Hello, Google Pixel Buds (and real-time translation). Goodbye, headphone jack.
Hey, Google: Say it ain't so.
At a splashy event in San Francisco to unveil its latest generation of Pixel smartphones, Google debuted Google Pixel Buds, its own Bluetooth earbuds priced at $159.
Their biggest selling point of the Pixel Buds is that they come equipped with the smarts of Google Assistant (though they don't come with the purchase of a Pixel phone) and a really nifty feature: real-time translations of conversations through Google Translate in 40 languages.
The downside: Google has jettisoned the headphone jack on the Pixel, leaving just a USB-C data/charge port. If this sounds familiar, it's because the headphone jack is increasingly an endangered feature on smartphones, thanks in large part to Apple.
Apple began pushing people toward wireless earphones with the iPhone 7 and the introduction of AirPods, Bluetooth headphones that are not attached by a wire. You just pop each bud into your ear.
Apple wasn't the first to whack the decades-old technology but it was the first to have to explain it to millions of people. Apple exec Phil Schiller's rationale was widely mocked ("It comes down to one word: courage") as protests abounded on the Internet.
Many headphone-jack fans rejoiced when Google unveiled the Pixels last year, proudly declaring: "3.5mm headphone jack satisfyingly not new."
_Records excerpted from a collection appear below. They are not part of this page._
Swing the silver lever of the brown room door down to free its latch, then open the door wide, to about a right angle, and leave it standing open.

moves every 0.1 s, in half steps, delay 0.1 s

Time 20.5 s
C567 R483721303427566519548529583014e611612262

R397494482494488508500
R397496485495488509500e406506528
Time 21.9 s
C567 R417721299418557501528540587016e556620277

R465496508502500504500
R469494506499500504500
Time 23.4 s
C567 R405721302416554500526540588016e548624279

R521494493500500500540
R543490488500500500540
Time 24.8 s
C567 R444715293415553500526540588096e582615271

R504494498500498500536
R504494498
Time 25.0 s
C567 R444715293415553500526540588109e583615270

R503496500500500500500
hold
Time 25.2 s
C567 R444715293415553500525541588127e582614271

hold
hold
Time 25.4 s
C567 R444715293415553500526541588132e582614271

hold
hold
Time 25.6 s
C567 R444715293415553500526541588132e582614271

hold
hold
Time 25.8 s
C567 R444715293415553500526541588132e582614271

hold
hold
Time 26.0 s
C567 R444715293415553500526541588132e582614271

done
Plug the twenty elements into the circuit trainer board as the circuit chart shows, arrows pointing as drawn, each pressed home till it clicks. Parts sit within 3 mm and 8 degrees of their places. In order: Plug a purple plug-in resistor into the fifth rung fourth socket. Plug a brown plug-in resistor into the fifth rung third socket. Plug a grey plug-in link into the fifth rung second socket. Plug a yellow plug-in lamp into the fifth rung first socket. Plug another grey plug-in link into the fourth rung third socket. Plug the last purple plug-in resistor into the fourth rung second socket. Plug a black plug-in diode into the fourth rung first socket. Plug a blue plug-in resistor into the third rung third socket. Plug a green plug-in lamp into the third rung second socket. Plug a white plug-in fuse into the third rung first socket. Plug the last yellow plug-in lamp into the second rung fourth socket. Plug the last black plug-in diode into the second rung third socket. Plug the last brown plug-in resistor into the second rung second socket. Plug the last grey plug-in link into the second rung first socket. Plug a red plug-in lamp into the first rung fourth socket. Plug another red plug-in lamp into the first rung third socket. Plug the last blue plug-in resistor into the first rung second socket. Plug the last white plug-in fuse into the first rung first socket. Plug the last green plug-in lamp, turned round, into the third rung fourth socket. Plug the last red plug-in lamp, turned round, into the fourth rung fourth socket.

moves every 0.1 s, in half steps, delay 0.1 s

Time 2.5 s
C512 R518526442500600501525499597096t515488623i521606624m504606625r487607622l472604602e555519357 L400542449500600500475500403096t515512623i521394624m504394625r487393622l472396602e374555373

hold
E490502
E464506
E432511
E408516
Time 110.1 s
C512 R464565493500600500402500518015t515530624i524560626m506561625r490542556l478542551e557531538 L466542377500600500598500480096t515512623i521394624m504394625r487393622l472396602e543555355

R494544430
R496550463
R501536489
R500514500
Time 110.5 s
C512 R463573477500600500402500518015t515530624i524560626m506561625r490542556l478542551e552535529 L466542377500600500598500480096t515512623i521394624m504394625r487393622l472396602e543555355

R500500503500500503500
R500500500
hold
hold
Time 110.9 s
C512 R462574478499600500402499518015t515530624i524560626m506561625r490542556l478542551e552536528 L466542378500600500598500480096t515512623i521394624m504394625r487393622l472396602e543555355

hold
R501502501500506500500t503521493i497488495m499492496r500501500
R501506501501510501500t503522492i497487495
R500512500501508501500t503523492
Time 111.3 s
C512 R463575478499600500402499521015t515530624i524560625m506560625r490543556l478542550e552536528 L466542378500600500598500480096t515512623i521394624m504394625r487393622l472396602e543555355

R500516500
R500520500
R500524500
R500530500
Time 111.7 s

But now in an about face, Google has gone over to the other side, placing its bets on wireless audio.
Google Pixel Buds, which comes in the same colors as the Pixels, are wireless earbuds connected by a cable that can go behind your head or around your neck (so they are a little harder to misplace).
They have a control on the right bud that you can tap to play or pause music or answer phone calls, swipe to change volume or press to talk to Google Assistant. The Pixel Buds can alert you to new notifications and can read new messages to you.
Basically the Pixel Buds allow you to do stuff you'd do with your phone without ever having to look at your phone—and one really impressive trick: real-time translations of conversations.
The Pixel Buds hear you speak and your Pixel speaker plays the translation in another language. When the other person speaks, you hear the translation in your ear.
An onstage demo at Google's event Wednesday showed off a conversation in English and Dutch translated on the spot.
The Pixel Buds battery lasts five hours. The charging case holds four charges.